— Куда же ты, Алена? Куда же ты опять? Я так долго шел к тебе. Я сейчас все объясню. Покажи только свое лицо! — закричал он, с тоской сознавая, что ничего не сможет объяснить. И не увидеть ему лица Алены. Прежде всего ведь надо было объяснить, рассказать ей всего себя, рассказать о том лихорадочном нетерпении, которым он был наполнен последние годы. Он ведь и в армии, можно сказать, не служил последние полгода, беспрерывно, сутками картошку чистил на кухне. Жизнь его тогда складывалась и измерялась количеством этой очишенной им картошки. Матвей с нетерпением ждал: вот-вот кончится она на складе, и он отправится домой. Но картошки для солдат на складах было припасено вдосталь. И нетерпение в нем было так же неубывающе. Он не смог потратить его ни в армии, ни потом, когда уже отслужил и вместо дома оказался в Сибири, а затем в Казахстане, оно преследовало его, и когда он закончил академию, приехал в Князьбор, стал мелиоратором. Он был болен нетерпением, его не научили ожиданию, все хотелось закончить немедленно — немедленно отслужить, немедленно построить плотину, поднять целину, немедленно очутиться подле Алены, немедленно покончить С
болотами, немедленно вывести колхоз в передовые, мгновенно покончить со всем, что путалось под ногами: с Барздыками, Махахеями, Ненене. Мгновенно переделать их и тогда только позволить себе передохнуть и оглядеться.
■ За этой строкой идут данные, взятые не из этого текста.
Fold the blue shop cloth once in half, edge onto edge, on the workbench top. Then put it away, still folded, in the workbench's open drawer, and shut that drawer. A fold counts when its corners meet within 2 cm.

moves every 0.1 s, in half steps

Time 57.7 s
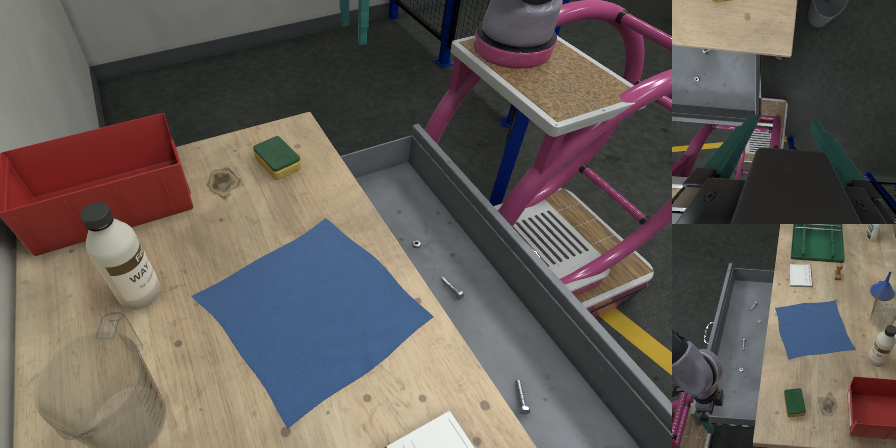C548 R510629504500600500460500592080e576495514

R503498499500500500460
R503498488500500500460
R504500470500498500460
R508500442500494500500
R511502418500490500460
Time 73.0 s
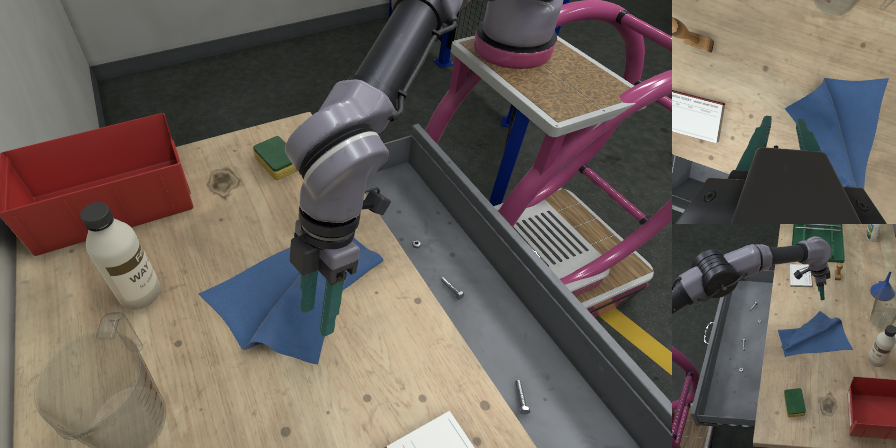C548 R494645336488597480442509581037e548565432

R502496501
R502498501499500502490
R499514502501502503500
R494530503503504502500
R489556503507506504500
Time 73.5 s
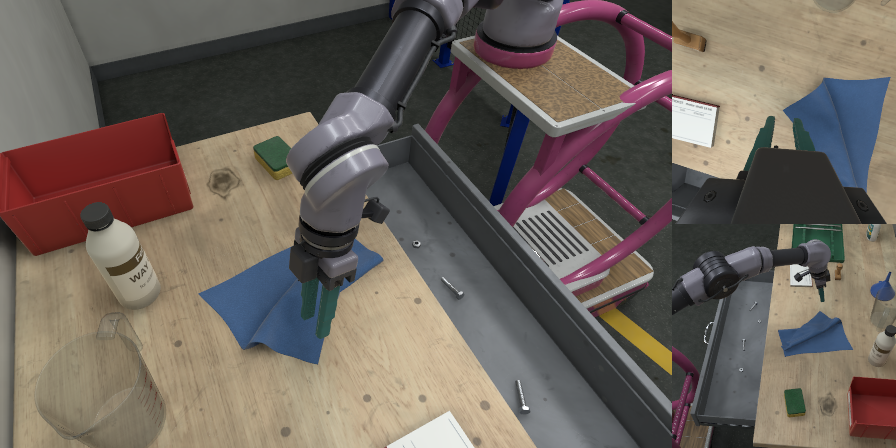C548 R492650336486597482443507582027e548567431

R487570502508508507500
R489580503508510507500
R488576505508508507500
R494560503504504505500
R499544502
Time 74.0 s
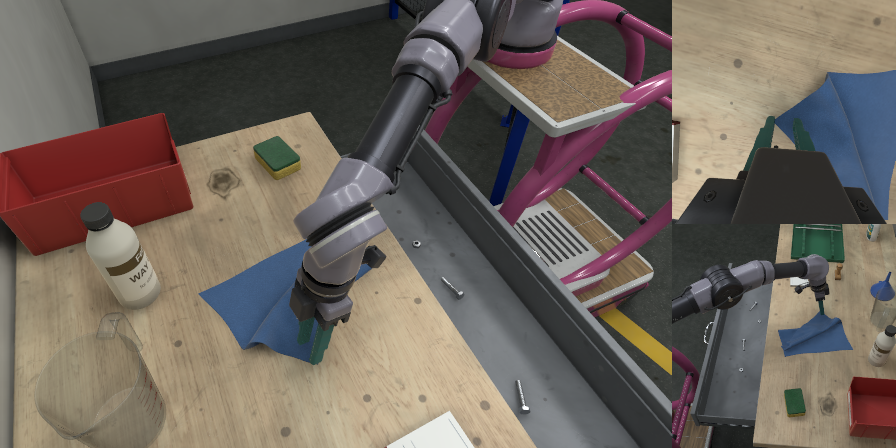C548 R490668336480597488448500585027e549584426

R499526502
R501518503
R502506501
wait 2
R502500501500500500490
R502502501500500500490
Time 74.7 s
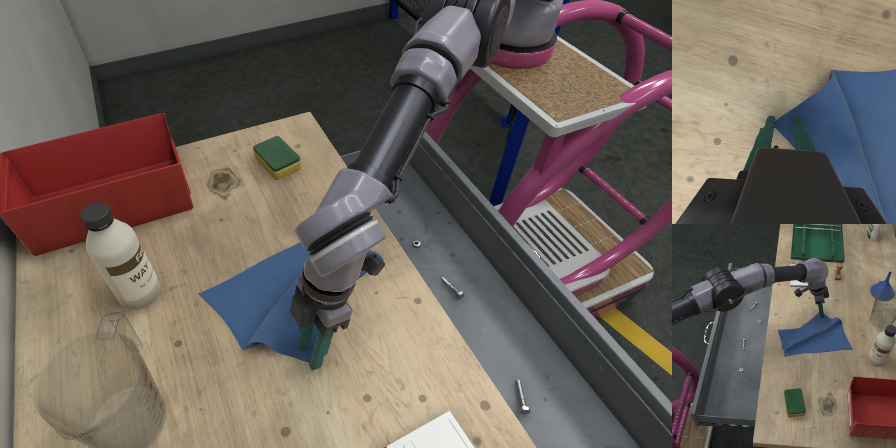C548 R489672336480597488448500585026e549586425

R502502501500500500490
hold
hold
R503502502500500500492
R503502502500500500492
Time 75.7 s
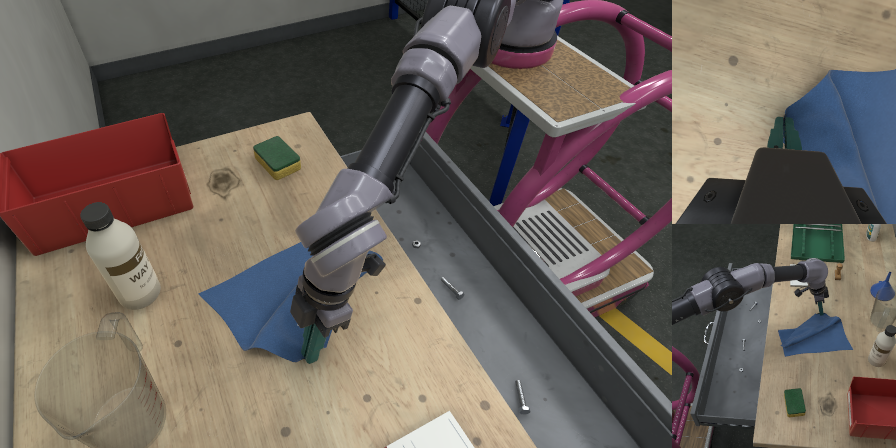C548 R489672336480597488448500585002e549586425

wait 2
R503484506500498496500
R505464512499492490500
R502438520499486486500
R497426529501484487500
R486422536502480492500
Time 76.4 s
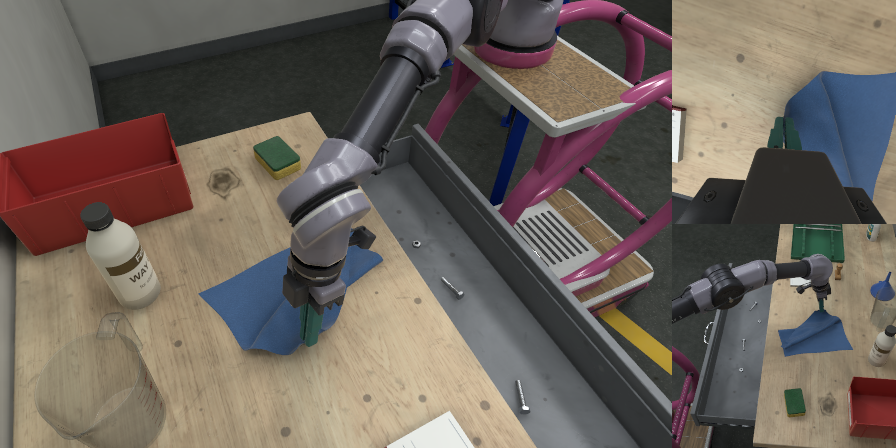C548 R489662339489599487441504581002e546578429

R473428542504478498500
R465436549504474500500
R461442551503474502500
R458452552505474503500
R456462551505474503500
Но передышки не выпадало, одно цеплялось за другое, огромные такие шестерни, а он песок в этих шестеренках.Он был болен, и причиной этой болезни явилось его же собственное молчание. Замолчал, хотел проверить Алену, не отозвался на ее крик, а ведь слышал этот крик, умолявший его откликнуться. Но не откликнулся и где-то в глубине души тешился этим криком, думая, что проявляет мужскую стойкость и твердость, характер показывает, а оказалось, что бесхарактерность. Убивал молчанием и убил, остался один. И сейчас кричал в одиночестве удаляющейся тени Алены:
— Сестра, сестра милосердия мне нужна! — он гнался за тенью, хватал ее за руки, умолял впустить в дом, в котором торопилась укрыться Алена. Но Алена встала на пороге и не впустила.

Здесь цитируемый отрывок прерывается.